In an act of high political drama, Trump had boycotted the stage in Iowa, just four days before the caucuses there, because of a feud with debate host Fox News over a moderator who, Trump felt, was unfair to him.

With Trump skipping the debate and without the tension so characteristic in prior contests, the other candidates were able to escape his shadow. Some were more successful than others.

At one point, Cruz, who got to play frontrunner, complained that the moderators were directing all the other candidates to attack him. He was also on the defensive when Rubio, former Florida Governor Bush and Kentucky Senator Rand Paul assailed him on his hardline stance on immigration.

Cruz faced a particularly strong barrage of criticism from Rubio in the debate, with the Florida senator saying Cruz’s campaign was based on a “lie” of him being the most conservative on immigration, accusing Cruz of flip-flipping on the issue, saying, “now, you want to trump Trump on immigration.”

For Rubio, though, the Trump-less debate brought new scrutiny of his own record, which included his failed effort at immigration reform.

Rubio pursued an “earned path to citizenship” for undocumented immigrants, then backed away from his own bill. That brought an attack from Bush, Rubio’s former mentor and now rival.

“He led the charge to finally fix this immigration problem,” Bush said. “And then he cut and run, because I guess it wasn’t popular among conservatives.”

“You used to support an earned path to citizenship,” Rubio retorted. “So did you,” Bush said. “So did you, Marco.”

Rubio was the leading foreign-policy hawk on the stage, turning many questions back to the subject of the Islamic State, and his plans for stepped-up government surveillance and more detentions of terrorism suspects at Guantanamo Bay, Cuba.

Former Florida governor Jeb Bush – a frequent target of Trump’s taunts – got time to defend his family and his status as member of the hated “establishment.” “Fine, I’ll take it. I guess I’m part of the establishment because Barbara Bush is my mom,” Bush said.

Also on the stage were Ohio Governor John Kasich, New Jersey Governor Chris Christie and retired neurosurgeon Ben Carson. None of them was able to create any memorable impact.

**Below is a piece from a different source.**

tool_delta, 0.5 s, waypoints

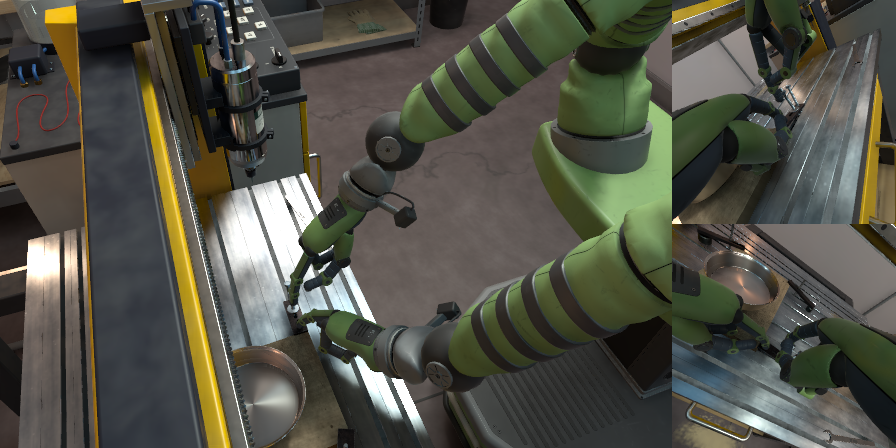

Perhaps the most awkward moment came when Carson, in his closing statement and without further comment, recited the first paragraph of the US constitution of 1787.

Meanwhile, Trump held his own event just minutes away from the Des Moines debate venue, a hastily organized a fundraiser for veterans.

“I didn’t want to be here. I wanted to be about 4 minutes away,” he said, referring to the debate. But he said he had to take a stand.

“You have to stick up for your rights. When you are treated badly, you have to do it. You have to stick up for your rights,” Trump said.